Lecture #3: Improving Our Program

CS 111 - Winter 2015

Scribed by: Ashutosh Shiledar, Nicholas Chung, Jason Yoon, Derek Nguyen

Contents

-

Performance Improvement

-

In the previous lecture, we completed the basic word count (wc) program designed to give the user the number of words in a file upon turning on the computer. However, the wc program has not been optimized, and it currently repeats the following instructions until the overall task is complete:

  1. the CPU asks the disk controller if it’s ready
  2. when the disk controller signals ready, the CPU reads some portion of a sector on the disk to fill the buffer (RAM)
  3. the data read into the buffer is processed
  4. once all the data in the buffer is processed, return to step 1

To improve the performance of the application, we will consider several options to improve the speed of the process in this lecture.

1. Double Buffering

-

Originally, the program cannot begin processing data until the necessary data is read from the disk into the buffer and cannot continue reading data until the data in the buffer is completely processed. Double buffering is a technique that allows the application to read in data from the disk (via the disk controller) while processing the data in the buffer (RAM). After the first read, the application can process the data currently in the buffer while reading the data in the disk into a separate buffer. To maximize efficiency of double buffering, the read and process times should be as similar as possible; if the two times are equal, then the speed of the program can be halved. The following diagrams – under the assumption that reading data from the disk takes longer than processing the data – illustrate the difference between the original program with and without double buffering:

2. Increased Buffer Size

-

With double buffering, we can decrease the time it takes the program to complete; however, we have only considered adding a buffer.
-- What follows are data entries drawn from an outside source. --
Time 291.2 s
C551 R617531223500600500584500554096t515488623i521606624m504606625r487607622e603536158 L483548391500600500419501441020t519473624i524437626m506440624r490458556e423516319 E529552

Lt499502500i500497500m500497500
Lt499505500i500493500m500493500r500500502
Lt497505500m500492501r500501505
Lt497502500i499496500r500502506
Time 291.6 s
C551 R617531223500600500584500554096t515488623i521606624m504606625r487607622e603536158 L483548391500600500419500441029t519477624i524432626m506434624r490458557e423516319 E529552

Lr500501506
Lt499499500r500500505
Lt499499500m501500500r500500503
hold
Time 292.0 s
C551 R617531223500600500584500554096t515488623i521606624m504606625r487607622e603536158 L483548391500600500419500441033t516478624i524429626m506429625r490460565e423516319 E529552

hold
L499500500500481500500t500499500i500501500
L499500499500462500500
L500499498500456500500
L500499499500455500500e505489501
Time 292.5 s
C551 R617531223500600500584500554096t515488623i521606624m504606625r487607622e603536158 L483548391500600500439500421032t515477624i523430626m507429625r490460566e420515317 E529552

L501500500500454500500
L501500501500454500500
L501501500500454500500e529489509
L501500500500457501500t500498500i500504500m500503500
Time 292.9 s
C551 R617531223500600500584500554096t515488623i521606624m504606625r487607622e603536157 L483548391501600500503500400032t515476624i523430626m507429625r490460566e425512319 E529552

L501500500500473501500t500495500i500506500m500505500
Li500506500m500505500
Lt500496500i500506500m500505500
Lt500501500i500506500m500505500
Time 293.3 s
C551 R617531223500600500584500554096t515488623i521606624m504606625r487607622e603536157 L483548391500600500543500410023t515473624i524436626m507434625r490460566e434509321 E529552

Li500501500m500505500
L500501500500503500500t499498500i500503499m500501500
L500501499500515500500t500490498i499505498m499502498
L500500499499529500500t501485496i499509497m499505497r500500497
What effect would increasing the buffer length have on the performance of the program? Well, we originally read in only the bits we need from the disk, which may not necessarily be continuous on the disk. We can make use of a larger buffer size by reading all the bits between those that we need immediately to reduce Rotational latency (caused by waiting for the bits on the disk that we need to rotate to the read head).
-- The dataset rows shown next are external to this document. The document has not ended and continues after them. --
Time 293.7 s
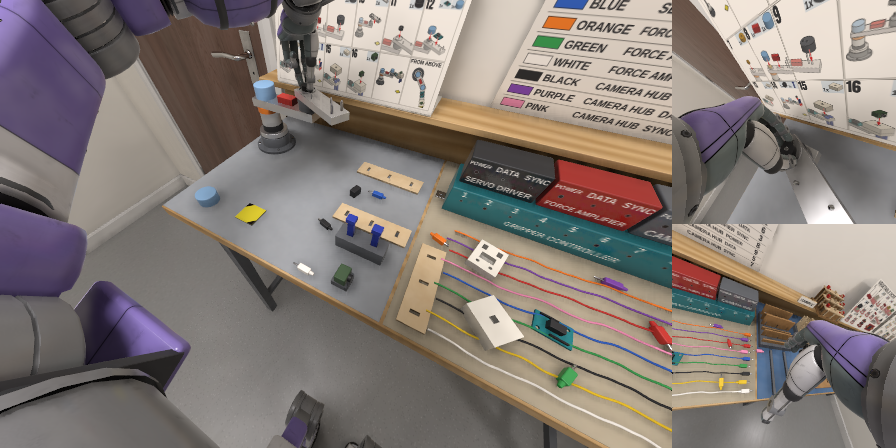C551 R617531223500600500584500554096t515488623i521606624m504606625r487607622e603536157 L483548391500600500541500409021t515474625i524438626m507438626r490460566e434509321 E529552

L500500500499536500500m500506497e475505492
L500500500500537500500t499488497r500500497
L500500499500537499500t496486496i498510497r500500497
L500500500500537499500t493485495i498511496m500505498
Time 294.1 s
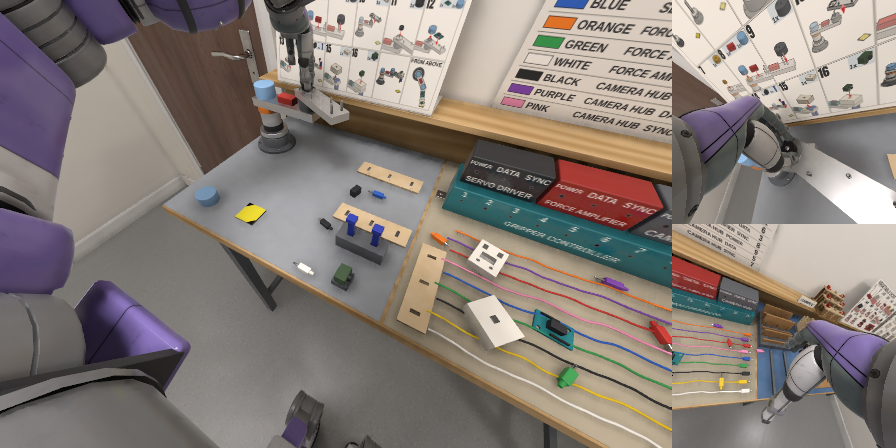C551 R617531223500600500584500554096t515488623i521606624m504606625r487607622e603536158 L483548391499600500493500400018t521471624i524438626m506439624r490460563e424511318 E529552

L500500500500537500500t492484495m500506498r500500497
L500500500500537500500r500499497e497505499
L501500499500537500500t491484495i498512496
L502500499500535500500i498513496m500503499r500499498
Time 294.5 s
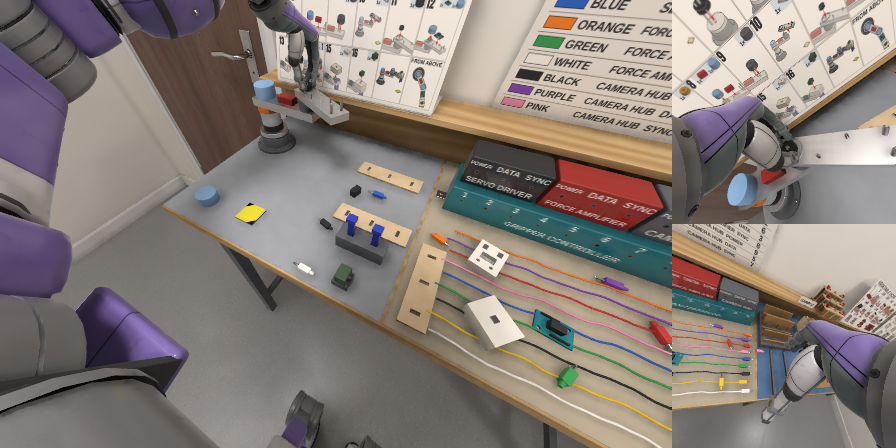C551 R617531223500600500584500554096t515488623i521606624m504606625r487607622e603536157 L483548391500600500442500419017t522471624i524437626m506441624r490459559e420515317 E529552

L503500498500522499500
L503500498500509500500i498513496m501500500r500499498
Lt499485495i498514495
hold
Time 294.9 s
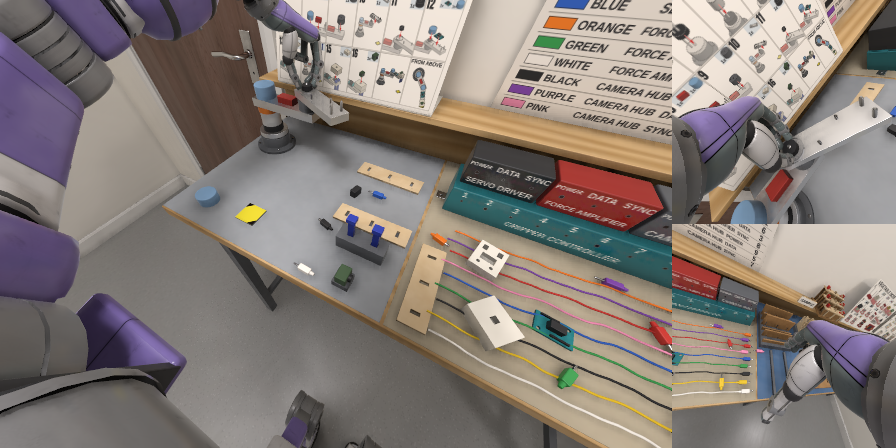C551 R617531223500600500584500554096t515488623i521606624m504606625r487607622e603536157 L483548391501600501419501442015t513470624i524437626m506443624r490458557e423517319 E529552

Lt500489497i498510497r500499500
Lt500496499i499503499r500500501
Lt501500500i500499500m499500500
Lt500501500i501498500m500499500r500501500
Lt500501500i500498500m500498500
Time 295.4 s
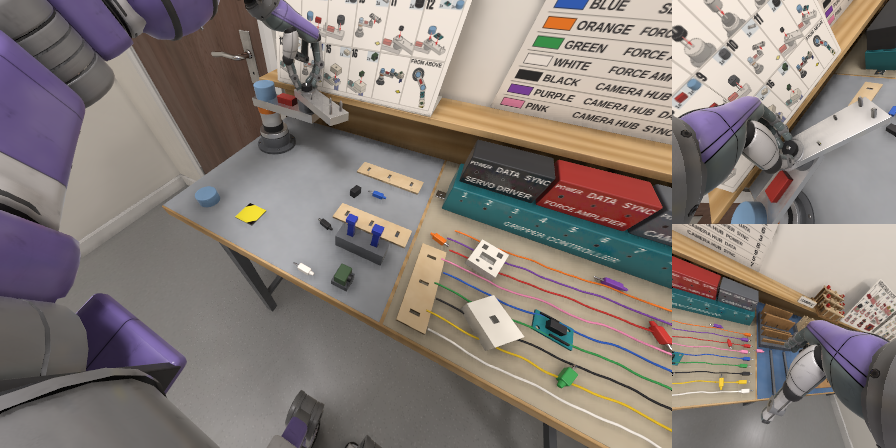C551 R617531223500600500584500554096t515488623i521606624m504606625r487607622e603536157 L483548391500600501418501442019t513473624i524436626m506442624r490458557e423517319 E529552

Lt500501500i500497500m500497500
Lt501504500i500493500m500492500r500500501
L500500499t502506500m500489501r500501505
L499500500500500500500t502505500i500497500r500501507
3. Direct Memory Access (DMA)

-

If we recall from the previous lecture, the CPU will ask for data from the disk via the disk controller and then immediately transfer the data into in the buffer (this process is called programmed I/O or PIO). For example, insl is one such command that requires the data be passed through the CPU during its journey from the disk to RAM. In contrast, we can use another technique known as direct memory access (DMA) to remove the CPU as the middleman. In DMA, the CPU will schedule the disk controller to grab the desired data from the disk and then pass the data through the bus and into the RAM. Afterwards, the CPU can query the disk about the status of the data buffering and carry on with its tasks once the necessary data has been properly stored. The following diagrams contrast PIO and DMA:

Modularity & Abstraction

-

Modularity describes the extent of a partition on a system into smaller components, which can interact with each other to perform the functionalities of the original system. If modularity breaks a system into smaller components that – in the end – accomplish the same tasks, why would we need to spend the effort to modularize our systems? Well, modularity comes with some benefits, one of which is reducing debugging time. Since the moth in the machine, debugging has been a critical issue that programmers around the world have had to face, and many spend much of their time trying to remove issues or “bugs” from their code. We will illustrate how modularity can help reduce the time it takes to reduce to debug a block of code.
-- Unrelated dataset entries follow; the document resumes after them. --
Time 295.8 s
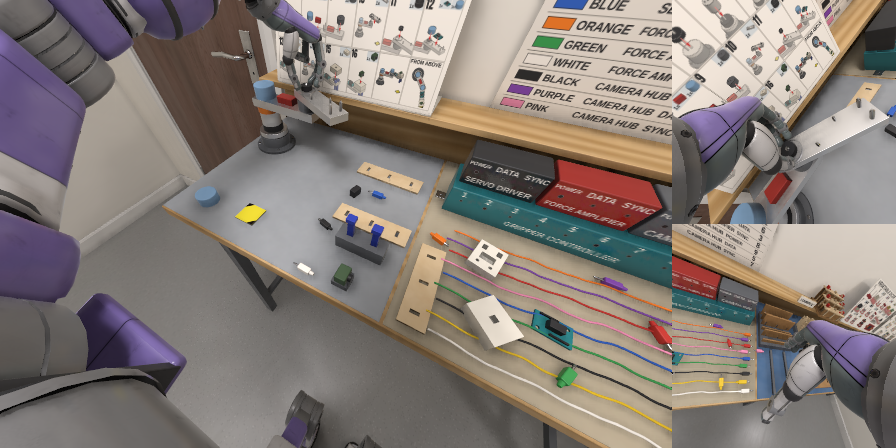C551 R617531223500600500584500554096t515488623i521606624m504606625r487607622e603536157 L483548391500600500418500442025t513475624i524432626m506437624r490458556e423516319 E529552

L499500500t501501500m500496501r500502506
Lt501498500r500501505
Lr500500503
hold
In order to simplify the illustration, we're assuming several facts:

For the initial case (K = 1), the code is implemented without modularity, the time it takes to debug the block of code is proportional to N^2. However, as K increases, the time it takes to debug is proportional to the product of:

Thus, the total time it takes to debug is proportional to N^2/K, which a factor of K smaller than the original time. Unfortunately, there are many complications to the debugging beyond the fact that the initial assumptions on proportionalities are underestimating the time it takes to debug a number of lines of code. These complications include:

Nevertheless, this simplified example gives insight on how modularity can hasten the debugging process.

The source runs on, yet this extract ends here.